First Post? Sort of…
Below is basically the first email I sent to my immediate family concerning the information I got from the various Doctors we talked to. Rather than try to reword it for a blog post I thought – the hell with it… just copy and paste. So there ya go….
Captain’s Log: Star Date 20121111
The aliens in white coats have met with us and imparted their wisdom. Interestingly enough – they each have varied opinions on the course of action required. However, through the use of the universal translator and the unassailable logic of Mr. Spock, we now have some coordinates for our journey.
Starting Tuesday, November 11/13, I begin a course of weekly chemotherapy lasting a minimum of 5 weeks (2 weeks on, one week off, 2 weeks on.) [ Correction: this actually means 12 weeks – each course of chemo is 3 weeks – not the single week as I thought.] After the four treatments they will do a CT scan to check progress. We may do two more treatments if they think it is needed (right now it is just a question mark and 2 out of 3 don’t think I need it but better safe than sorry I think) and if I can handle it physically. They all seem to think that it won’t be too difficult because of how “healthy” I am. (Side note: If I’m healthy then the average 50-year old man in the US is in a world of trouble!)
According to the Drs. the side affects are as you would expect – fatigue, possible short-term and long-term damage to other organs such as liver and kidneys, nausea and hair loss. The Drs. don’t think I should have any real concerns. Not real worried about the hair loss but the nausea bothers me so I am looking into medical marijuana prescriptions for that – really – it’s for medicinal purposes only! 😉
Once the chemo is done then we wait anywhere from 4-8 weeks before the surgery.
We’ve been getting 180 degree different input from the first Dr. on the surgery. As you may remember – the first Doc was pushing hard for an external bag and no chemo. The next two Drs we talked to both said chemo for sure – so we are doing that. And all the follow up Drs said to NOT do the external bag and do the neo-bladder. They said it wasn’t nearly as bad as the first doctor said and that the long-term issues are really quite minimal. In most cases (80% +) there are no issues at all after the first year. We are pretty convinced to go that route right now. The net-net of that is I would pretty much function normally – they just build a new bladder out of intestines and hook all the existing plumbing up to that. For you weirdos out there I can go into more detail if you need it. One thing they did bring up is that when they do the surgery they check the urethra for cancer and if there is any in there, then the neo-bladder isn’t an option and they just to the external bag. They can’t know that until they go in so even if we plan on the neo-bladder I won’t know until I come out of surgery which I will have.
The only thing left to decide is whether to do it robotically or “open.” Again, some conflicting information on which is best.
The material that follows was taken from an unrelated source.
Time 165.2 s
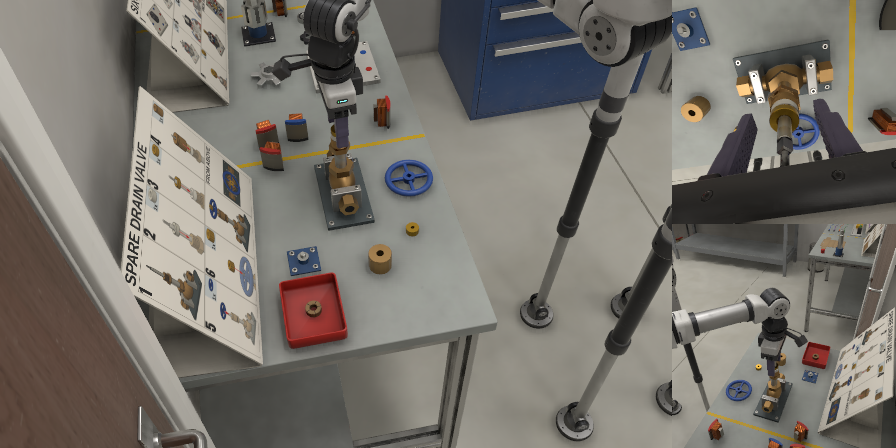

One Dr. said the recovery time for the robotic surgery isn’t that much different (maybe a couple of days) but that needs to be weighed against a bit better result from an open surgery where they can see better and potentially get more of the lymph nodes out and make sure there isn’t any cancer left after the surgery. In both cases there are pretty big wounds (even the robotic surgery has to have a 5-6 inch incision to get the bladder out.) We have few more meetings scheduled on that issue in the coming weeks. The bottom line is we don’t need to make that decision for at least the next 90 days so I’ll have more info after we get a bit deeper into the discussions.